Seit einigen Jahren verfolgen beide Länder Innovationsstrategien, die diesen Transfer unterstützen. Dabei geht es jeweils darum, vorhandene Stärken auszubauen und bestehende Vernetzungen zu intensivieren. Dafür hat beispielsweise Berlin seine Förderaktivitäten stark fokussiert.

Ein Blick in die Statistik belegt, dass dieses Vorgehen sinnvoll ist: Während die Zahl der Beschäftigten in der Berliner Wirtschaft im Zeitraum von 2003 bis 2007 insgesamt lediglich um vier Prozent gestiegen ist, im verarbeitenden Gewerbe sogar um zwei Prozent abnahm, stiegen die Beschäftigtenzahlen in den sogenannten Kompetenzfeldern Biotechnologie, Medizintechnik, Optik, Informations- und Kommunikationstechnologie und Verkehrssystemtechnik im gleichen Zeitraum um gute 15 Prozent. Entstanden sind hochqualifizierte Arbeitsplätze, die auch in der Krise besonders stabil sind.

Die Brandenburger Kompetenzfelder, die sich ebenfalls erfolgreich entwickeln, korrespondieren mit jenen in Berlin. Inzwischen ist die Region zu einer Einheit zusammengewachsen. Dies zeigt sich auch daran, dass viele der Verbundprojekte zwischen Wissenschaft und Wirtschaft und die innovativen Netzwerke längst länderübergreifend arbeiten.

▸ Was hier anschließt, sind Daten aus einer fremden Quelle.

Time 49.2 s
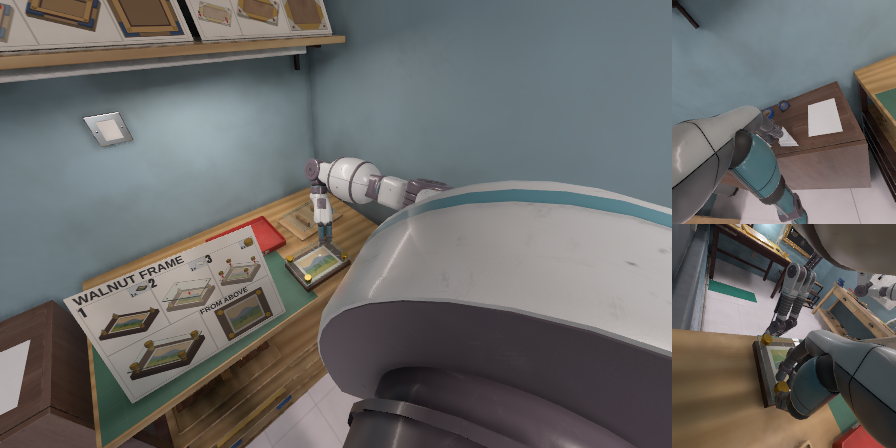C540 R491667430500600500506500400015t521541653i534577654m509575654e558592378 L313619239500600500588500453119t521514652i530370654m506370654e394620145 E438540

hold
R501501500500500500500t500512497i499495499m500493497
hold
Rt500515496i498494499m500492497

Im November 2008 wurde die gemeinsame Innovationsstrategie erstmals öffentlich vorgestellt. Als gemeinsame Zukunftsfelder wurden die Bereiche Biotechnologie/Medizintechnik/Pharma, Informations- und Kommunikationstechnnologien/Medien, Optik, Verkehrssystemtechnik und Energietechnik definiert. Man verständigte sich darauf, für diese Bereiche Strategien zu erarbeiten, die besonders wichtige Projekte identifizieren und deren Realisierung vorbereiten. Außerdem wurden neun Leitprojekte benannt, die zeigen, worum es vor allem geht.

Neben strukturbildenden Maßnahmen steht auch das Thema Technologietransfer auf der Tagesordnung des heutigen Innovationsgipfels. Noch immer bleiben Forschungsergebnisse auf halber Strecke stecken, obwohl es für das Produkt, das man aus den neuen Erkenntnissen entwickeln könnte, einen Markt gäbe.

Hier wollen die Länder zukünftig noch mehr tun, um kleinen und mittleren Unternehmen den Einstieg zu erleichtern, mit wissenschaftlichen Einrichtungen zusammenzuarbeiten.